3.2. Molecular Characterization of MBL- and Carbapenemase-Encoding Genes of CRAB

The blaOXA-51 gene is a naturally occurring gene unique to A. baumannii species, and it was detected in all six isolates. Other genes, including blaOXA-51, blaOXA-58, blaOXA-24, blaOXA-23, blaNDM-1, and blaVIM, were detected with variable frequency among the isolates of CRAB, as mentioned in Table 1. None of the isolates tested positive for blaIMP.
The DNA sequencing analysis of carbapenemase- and MBL-encoding genes of A. baumannii was conducted by using BioEdit, resulting in sequences for the blaOXA-24, blaOXA-23, blaOXA-58, blaOXA-51, and blaNDM-1 genes as described in our previous publication [20].

3.3. Phylogenetic Studies

A phylogenetic analysis was conducted on the DNA sequenced genes, including blaOXA-23, blaOXA-24, blaOXA-51, blaOXA-58, and blaNDM-1, from our CRAB isolates, and the results were depicted as phylogenetic trees. The respective phylogenetic trees included GenBank accession numbers for our study strains. The tree for query strain S67 OXA-24 gene in Figure 1 showed 97% evolutionary relatedness to the NCBI databases. In Figure 2, the phylogenetic representation of study strain S96 OXA-58 displayed 100% evolutionary resemblance with NCBI databases. Similarly, in Figure 3, the phylogenetic analysis of study strain S97 OXA-58 exhibited 96% evolutionary resemblance with the NCBI database. Study strain S98 OXA-58 demonstrated 100% evolutionary relatedness with the NCBI database in Figure 4. Figure 5 illustrates 99% evolutionary relatedness with the NCBI database for study strain S10 OXA-23. In Figure 6 and Figure 7, study strain S84 NDM-1 and S10 OXA-51 showed 99% and 100% evolutionary closeness with the NCBI database, respectively.
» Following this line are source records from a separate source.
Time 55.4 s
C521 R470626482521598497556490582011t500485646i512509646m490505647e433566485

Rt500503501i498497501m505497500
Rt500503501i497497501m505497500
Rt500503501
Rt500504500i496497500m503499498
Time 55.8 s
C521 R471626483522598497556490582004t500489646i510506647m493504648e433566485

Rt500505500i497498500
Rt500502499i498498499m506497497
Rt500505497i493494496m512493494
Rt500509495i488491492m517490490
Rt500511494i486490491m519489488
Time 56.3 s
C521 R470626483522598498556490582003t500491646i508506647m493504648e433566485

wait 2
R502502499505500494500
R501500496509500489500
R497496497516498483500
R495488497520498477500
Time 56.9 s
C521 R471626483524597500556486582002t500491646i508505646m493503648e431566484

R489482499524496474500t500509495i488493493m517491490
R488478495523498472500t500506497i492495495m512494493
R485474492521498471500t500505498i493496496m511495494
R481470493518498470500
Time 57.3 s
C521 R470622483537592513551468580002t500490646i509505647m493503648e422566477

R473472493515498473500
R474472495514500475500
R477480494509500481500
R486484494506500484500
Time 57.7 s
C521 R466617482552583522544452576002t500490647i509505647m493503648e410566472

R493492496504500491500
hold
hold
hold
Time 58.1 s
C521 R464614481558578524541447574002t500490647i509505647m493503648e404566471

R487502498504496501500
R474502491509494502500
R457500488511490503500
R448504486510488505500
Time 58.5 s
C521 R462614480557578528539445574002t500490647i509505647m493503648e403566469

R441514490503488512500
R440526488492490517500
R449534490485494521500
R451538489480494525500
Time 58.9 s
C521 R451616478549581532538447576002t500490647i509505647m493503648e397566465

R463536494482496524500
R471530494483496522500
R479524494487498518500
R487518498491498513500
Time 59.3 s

3.4. Mutational Analysis of blaOXA Genes of CRAB Isolates

By using I-Mutant, MUPro, and PHD-SNP software, we observed 16 mutations in the carbapenemase-encoding genes (the blaOXA-24, blaOXA-51, and blaOXA-58 genes) of the CRAB isolates, as shown in Table 2. The blaOXA-58 gene of study strain S96 had the maximum of five mutations (A60L, I59M, P116L, S121Q, and F167P); the blaOXA-51 gene of study strain S10 had two mutations (E11Q and K50N); the blaOXA-58 gene of study strain S97 had four mutations (Q2K, G4S, I61M, and A62L); the blaOXA-58 gene of study strain S98 had four mutations (A60L, I59M, S121K, and V181I); and the blaOXA-24 gene of study strain S67 had only one mutation (M69L). No mutations were observed in the blaOXA-23 gene. Table 2 also presents the amino acid changes observed at specific positions in the protein sequences of these carbapenemase-encoding genes. Table 3 predicted the impact of these 16 mutations on the genetic expression of antimicrobial resistance in the carbapenemase-encoding genes (blaOXA-24, blaOXA-51, and blaOXA-58 genes). Out of 16 mutations, only 1 (P116L) was predicted to cause a “Change” in gene expression, indicating a damaging effect. The remaining 15 mutations showed conflicting predictions regarding their impact on protein stability and subsequent gene expression, suggesting a non-damaging effect, as shown in Table 3.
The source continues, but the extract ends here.